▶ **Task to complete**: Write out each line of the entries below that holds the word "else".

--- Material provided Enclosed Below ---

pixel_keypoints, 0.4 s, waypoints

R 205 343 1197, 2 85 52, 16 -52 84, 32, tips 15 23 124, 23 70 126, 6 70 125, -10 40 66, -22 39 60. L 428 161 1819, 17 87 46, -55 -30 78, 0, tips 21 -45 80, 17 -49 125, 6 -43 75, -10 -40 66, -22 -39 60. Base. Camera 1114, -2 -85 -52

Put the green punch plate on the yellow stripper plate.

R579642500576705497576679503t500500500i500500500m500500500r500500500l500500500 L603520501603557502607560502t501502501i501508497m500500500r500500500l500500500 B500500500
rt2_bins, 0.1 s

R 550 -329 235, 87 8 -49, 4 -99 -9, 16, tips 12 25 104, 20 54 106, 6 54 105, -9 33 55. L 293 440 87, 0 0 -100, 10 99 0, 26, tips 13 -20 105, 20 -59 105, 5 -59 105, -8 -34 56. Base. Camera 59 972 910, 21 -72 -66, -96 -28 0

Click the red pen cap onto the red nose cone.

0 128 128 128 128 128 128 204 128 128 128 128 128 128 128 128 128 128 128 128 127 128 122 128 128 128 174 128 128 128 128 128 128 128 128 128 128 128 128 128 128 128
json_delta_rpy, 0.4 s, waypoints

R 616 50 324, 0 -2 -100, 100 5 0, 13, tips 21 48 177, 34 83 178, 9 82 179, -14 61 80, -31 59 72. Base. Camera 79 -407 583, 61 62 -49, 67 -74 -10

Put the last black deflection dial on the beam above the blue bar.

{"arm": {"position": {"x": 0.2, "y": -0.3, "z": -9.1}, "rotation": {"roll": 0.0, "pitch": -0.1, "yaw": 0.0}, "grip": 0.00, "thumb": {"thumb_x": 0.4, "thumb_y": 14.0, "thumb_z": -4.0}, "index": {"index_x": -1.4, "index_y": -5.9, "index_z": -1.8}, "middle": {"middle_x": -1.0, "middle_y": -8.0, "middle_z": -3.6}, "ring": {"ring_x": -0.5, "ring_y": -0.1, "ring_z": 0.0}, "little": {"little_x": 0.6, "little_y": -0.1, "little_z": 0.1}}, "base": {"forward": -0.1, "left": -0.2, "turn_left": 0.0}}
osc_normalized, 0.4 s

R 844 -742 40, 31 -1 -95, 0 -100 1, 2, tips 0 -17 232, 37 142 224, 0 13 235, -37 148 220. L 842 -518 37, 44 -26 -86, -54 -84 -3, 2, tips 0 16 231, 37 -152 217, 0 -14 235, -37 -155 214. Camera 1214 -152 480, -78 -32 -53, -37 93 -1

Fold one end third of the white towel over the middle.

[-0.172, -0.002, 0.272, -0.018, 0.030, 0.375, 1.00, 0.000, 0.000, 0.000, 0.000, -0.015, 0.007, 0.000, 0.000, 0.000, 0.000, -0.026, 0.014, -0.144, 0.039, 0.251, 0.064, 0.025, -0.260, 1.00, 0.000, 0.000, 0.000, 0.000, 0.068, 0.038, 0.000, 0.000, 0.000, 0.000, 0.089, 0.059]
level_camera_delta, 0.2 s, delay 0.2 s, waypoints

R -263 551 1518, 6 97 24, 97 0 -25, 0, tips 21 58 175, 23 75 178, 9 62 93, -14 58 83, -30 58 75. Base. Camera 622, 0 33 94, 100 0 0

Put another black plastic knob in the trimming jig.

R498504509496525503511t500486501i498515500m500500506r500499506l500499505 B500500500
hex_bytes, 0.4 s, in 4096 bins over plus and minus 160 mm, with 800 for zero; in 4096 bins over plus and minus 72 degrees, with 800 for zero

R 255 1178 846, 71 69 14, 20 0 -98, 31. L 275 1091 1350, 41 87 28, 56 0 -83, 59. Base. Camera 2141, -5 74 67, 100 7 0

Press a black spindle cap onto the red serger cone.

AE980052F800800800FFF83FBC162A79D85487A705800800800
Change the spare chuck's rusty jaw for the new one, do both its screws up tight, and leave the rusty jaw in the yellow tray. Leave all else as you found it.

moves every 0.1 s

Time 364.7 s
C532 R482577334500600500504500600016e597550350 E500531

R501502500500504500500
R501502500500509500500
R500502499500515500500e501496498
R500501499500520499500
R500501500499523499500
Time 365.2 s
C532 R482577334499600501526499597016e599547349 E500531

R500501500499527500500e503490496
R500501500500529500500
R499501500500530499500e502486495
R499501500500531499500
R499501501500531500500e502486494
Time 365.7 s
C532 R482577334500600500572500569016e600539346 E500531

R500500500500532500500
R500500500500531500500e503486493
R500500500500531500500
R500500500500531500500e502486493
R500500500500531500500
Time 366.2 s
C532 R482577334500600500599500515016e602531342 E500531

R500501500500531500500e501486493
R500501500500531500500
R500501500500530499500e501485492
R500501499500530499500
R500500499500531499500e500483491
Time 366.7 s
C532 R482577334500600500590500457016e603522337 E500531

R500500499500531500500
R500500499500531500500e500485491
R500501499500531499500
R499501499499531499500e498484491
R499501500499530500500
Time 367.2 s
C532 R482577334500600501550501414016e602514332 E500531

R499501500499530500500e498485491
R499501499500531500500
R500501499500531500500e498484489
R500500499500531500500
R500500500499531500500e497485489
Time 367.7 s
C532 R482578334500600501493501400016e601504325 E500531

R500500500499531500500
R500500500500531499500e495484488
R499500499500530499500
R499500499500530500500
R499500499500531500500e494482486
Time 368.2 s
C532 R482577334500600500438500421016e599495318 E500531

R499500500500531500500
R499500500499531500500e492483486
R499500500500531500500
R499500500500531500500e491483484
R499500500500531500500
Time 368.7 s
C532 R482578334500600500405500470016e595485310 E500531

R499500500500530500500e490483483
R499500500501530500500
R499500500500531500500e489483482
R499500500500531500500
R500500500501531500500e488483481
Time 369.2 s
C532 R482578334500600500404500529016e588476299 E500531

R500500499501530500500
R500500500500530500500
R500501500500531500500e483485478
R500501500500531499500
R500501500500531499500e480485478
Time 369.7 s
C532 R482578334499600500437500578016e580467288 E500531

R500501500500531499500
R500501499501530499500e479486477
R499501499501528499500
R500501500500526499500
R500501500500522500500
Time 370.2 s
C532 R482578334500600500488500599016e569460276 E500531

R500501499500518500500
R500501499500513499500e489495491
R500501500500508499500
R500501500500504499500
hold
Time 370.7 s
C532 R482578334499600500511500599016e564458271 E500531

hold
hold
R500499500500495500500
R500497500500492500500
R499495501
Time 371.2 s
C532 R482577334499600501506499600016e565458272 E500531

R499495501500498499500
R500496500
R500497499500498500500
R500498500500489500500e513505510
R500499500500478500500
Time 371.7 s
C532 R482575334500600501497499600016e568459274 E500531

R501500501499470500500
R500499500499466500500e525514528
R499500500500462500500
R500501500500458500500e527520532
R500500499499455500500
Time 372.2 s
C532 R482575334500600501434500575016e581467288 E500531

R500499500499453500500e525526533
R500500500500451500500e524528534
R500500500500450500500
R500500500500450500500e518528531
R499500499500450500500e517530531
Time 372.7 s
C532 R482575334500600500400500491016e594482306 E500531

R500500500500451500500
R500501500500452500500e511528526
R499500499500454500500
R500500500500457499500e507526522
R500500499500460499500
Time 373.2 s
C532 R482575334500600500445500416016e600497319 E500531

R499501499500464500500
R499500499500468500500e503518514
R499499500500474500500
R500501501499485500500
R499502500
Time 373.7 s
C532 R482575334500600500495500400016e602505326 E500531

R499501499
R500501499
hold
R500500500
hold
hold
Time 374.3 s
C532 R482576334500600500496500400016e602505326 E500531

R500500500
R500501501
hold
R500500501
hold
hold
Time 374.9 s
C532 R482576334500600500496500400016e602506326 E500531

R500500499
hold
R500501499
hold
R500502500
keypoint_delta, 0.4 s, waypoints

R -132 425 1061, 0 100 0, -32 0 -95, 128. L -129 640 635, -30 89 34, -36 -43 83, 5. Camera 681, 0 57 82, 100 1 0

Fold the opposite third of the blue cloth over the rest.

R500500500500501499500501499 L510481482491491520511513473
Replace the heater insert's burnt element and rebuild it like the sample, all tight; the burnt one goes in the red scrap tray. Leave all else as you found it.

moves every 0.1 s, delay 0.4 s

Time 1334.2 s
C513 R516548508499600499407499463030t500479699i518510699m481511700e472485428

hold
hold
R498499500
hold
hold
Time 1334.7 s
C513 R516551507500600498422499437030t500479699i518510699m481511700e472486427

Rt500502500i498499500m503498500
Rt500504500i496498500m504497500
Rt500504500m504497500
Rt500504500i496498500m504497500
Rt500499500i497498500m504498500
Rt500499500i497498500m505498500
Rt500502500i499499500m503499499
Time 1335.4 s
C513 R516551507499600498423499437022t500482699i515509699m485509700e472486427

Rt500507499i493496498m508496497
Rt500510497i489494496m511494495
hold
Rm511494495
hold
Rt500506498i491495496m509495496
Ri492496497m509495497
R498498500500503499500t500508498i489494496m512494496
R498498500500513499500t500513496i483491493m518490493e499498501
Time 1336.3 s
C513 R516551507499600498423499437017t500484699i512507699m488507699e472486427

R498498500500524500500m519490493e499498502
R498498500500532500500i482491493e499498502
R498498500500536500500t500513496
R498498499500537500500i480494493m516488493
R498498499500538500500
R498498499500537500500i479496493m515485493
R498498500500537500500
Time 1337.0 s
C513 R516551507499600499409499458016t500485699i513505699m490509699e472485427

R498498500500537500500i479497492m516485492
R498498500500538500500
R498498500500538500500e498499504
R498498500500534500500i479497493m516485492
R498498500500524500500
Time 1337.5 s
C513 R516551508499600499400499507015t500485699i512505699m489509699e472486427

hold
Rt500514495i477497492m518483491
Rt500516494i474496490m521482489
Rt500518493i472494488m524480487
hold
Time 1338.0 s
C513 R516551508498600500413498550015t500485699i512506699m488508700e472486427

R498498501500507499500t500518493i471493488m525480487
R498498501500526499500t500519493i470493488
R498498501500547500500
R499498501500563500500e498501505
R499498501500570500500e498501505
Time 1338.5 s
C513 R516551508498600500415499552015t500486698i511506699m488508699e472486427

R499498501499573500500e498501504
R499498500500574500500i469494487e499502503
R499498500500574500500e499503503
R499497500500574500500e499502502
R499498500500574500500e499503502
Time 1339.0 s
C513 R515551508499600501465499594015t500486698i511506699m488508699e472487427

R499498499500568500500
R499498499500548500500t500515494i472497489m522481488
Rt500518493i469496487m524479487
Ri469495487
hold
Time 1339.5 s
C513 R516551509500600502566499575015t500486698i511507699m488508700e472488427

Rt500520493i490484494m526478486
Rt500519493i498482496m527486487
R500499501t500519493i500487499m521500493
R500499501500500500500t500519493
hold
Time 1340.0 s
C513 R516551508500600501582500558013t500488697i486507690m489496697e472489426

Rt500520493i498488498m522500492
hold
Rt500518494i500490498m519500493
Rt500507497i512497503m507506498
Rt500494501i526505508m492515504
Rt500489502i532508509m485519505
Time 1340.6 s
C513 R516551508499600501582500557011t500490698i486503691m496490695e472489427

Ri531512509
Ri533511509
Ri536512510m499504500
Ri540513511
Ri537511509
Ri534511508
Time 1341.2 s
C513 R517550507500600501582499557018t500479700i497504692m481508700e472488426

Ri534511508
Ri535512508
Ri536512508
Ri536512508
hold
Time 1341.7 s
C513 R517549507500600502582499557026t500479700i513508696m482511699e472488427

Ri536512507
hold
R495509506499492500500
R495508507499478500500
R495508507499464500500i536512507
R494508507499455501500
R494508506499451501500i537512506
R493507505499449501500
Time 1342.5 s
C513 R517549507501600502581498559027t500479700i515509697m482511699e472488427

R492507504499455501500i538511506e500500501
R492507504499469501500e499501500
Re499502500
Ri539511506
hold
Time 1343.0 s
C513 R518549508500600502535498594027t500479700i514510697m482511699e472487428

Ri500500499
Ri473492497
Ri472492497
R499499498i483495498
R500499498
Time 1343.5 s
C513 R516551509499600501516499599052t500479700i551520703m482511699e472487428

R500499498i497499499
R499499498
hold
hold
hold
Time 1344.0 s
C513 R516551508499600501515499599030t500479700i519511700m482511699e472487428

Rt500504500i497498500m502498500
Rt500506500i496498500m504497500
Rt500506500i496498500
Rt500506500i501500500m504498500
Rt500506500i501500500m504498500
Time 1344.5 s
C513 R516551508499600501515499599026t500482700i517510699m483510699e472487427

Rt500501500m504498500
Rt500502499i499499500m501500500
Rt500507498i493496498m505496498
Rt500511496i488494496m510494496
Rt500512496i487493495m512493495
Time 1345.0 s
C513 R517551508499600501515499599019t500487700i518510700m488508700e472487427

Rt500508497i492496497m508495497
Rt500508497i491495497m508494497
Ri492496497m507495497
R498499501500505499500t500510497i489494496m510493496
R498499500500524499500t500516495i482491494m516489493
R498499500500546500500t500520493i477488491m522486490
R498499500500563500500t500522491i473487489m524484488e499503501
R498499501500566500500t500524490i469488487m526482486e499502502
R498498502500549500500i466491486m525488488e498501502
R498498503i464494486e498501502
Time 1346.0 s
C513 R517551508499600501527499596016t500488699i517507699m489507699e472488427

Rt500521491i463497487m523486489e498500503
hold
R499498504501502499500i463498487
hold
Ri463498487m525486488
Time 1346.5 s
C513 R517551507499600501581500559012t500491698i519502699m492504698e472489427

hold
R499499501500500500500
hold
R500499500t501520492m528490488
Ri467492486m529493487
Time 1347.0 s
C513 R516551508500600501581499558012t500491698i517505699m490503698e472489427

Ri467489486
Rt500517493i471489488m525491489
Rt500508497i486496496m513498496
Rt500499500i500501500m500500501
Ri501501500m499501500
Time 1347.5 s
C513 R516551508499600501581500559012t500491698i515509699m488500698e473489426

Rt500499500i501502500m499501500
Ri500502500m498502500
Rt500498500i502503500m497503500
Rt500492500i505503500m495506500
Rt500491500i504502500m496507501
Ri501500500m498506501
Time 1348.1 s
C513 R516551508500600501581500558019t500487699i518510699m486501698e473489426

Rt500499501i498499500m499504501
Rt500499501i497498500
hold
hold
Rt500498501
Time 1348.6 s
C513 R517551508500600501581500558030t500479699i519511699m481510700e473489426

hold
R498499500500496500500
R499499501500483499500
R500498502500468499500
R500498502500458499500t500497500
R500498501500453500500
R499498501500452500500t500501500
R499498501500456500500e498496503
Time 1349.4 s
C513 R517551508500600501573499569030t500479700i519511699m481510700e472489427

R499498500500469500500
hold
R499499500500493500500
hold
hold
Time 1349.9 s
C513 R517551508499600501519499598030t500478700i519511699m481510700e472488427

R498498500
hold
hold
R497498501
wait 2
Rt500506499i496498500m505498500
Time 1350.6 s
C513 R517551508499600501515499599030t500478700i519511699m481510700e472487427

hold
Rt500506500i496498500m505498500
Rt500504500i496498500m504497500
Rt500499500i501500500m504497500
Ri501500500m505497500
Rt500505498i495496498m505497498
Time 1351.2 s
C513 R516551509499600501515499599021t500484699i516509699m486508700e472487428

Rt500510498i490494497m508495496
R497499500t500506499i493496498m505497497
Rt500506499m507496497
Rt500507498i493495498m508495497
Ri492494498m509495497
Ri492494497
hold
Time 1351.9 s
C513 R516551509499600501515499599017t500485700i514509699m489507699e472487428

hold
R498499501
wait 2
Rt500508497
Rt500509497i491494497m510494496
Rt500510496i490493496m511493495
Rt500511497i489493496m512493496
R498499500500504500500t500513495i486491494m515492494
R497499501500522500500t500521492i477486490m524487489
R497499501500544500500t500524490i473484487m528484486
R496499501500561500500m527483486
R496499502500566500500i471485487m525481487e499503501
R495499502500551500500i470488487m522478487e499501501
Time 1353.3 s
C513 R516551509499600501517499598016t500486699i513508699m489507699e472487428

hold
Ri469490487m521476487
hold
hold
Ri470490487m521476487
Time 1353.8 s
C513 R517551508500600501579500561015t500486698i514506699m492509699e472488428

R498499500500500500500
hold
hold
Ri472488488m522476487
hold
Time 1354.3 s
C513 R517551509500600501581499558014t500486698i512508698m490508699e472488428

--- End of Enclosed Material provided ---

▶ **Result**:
Change the spare chuck's rusty jaw for the new one, do both its screws up tight, and leave the rusty jaw in the yellow tray. Leave all else as you found it.
Replace the heater insert's burnt element and rebuild it like the sample, all tight; the burnt one goes in the red scrap tray. Leave all else as you found it.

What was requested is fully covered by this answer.